Way of distinguishing the outliers

  • Thread starter sfspitfire23
  • Start date
In summary, the conversation discusses the challenge of separating typical and non-typical values in a set of data. Different methods, such as assuming normality and removing outliers, are mentioned but it is emphasized that expert knowledge and context are crucial for accurate analysis. It is also noted that a good understanding of the data generation process and obtaining a random sample are important for determining typical values. Consultation with an expert is recommended for effective statistical analysis.
  • #1
sfspitfire23
2
0
Hi guys,

Am hoping to tickle your guys' brains. I have a bunch of sets of data. Some are large (+50) some are quite small (less than 10). I would like a way to separate the elements that cluster closely to the mean of their respective set from the outliers of their set. The idea is to get a sense of what values are "typical" and which are "not typical" in each set.
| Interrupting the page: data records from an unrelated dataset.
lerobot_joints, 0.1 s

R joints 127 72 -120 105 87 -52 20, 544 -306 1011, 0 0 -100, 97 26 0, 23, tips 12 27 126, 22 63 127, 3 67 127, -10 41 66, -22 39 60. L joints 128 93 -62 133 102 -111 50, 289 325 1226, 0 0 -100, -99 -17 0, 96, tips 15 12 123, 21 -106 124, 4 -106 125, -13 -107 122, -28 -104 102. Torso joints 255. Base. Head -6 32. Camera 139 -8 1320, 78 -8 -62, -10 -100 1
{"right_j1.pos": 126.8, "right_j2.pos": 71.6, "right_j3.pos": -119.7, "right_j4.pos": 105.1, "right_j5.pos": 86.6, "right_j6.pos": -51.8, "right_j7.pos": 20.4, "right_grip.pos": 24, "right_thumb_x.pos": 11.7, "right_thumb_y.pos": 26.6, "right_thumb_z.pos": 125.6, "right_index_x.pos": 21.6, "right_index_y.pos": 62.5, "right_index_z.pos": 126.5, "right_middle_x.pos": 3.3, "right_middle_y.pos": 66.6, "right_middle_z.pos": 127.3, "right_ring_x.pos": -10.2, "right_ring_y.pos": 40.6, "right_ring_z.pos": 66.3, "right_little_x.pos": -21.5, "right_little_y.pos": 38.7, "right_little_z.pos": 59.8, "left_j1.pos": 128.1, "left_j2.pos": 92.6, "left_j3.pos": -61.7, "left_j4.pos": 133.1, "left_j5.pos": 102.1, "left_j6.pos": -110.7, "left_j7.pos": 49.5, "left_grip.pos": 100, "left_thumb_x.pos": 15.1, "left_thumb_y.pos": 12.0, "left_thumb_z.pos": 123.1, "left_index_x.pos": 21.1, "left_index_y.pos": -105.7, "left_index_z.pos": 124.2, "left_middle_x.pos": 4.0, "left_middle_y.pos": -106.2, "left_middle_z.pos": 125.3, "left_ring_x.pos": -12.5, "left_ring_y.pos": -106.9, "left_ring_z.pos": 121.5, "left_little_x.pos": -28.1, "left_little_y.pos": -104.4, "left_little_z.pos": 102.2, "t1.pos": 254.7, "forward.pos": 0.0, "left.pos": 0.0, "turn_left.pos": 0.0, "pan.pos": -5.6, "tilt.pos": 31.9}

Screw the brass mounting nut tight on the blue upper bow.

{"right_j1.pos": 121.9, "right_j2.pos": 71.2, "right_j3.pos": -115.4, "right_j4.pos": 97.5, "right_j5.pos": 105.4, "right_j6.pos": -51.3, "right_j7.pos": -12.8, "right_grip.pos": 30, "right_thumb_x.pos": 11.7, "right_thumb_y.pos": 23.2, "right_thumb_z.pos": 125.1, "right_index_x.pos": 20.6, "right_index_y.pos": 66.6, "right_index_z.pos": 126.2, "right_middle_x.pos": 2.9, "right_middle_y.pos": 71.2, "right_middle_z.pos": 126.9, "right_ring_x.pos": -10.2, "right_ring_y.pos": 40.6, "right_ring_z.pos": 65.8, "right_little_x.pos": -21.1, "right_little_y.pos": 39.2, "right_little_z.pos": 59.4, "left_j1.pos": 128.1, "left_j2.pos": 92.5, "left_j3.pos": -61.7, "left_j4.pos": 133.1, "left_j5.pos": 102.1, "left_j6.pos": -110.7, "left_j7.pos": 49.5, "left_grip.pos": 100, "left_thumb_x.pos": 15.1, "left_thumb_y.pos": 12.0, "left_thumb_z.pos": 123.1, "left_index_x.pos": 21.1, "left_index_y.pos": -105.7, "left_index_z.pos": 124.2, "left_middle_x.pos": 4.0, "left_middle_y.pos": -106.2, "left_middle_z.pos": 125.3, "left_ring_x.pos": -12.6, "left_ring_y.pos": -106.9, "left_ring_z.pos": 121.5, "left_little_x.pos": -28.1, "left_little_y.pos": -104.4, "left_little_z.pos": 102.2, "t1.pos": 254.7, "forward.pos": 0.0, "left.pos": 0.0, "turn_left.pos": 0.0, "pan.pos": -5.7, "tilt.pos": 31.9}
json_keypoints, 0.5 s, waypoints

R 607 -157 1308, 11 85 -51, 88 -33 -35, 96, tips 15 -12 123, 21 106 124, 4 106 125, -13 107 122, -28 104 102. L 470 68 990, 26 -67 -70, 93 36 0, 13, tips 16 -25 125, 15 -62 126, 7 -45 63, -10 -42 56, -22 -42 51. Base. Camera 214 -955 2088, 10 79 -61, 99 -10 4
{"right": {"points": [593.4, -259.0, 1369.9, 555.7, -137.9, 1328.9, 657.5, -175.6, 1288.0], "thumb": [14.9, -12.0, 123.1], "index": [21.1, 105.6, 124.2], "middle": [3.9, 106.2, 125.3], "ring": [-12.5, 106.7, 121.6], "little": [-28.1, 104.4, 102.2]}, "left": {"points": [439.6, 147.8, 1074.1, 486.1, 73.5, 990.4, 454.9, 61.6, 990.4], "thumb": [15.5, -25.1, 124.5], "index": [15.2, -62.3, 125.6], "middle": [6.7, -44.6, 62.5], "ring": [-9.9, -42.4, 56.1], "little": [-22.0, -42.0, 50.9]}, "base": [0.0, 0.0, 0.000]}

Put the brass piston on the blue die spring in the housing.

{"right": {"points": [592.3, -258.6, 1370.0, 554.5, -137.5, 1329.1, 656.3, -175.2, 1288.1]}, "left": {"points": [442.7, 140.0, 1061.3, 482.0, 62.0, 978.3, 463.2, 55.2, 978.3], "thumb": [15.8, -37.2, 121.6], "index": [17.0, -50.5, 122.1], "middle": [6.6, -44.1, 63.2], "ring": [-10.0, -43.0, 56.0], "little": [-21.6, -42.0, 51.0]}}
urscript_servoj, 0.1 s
Put another way, which values are like the others and which are not like the others in the set.

I've tried assuming normality and taking all the values that fall within 10% of the mean as the "typical" values. Problem is that the distributions of my small data sets are far from normal.

Anyone have any suggestions? Anyone know a method that might work well?

Thanks
 
Physics news on Phys.org
  • #2
My suggestion is that you shouldn't get lobotomized by statistical procedures. If you have some expert knowledge about the data then bring it to bear, don't just thumb through a collection of statistical procedures.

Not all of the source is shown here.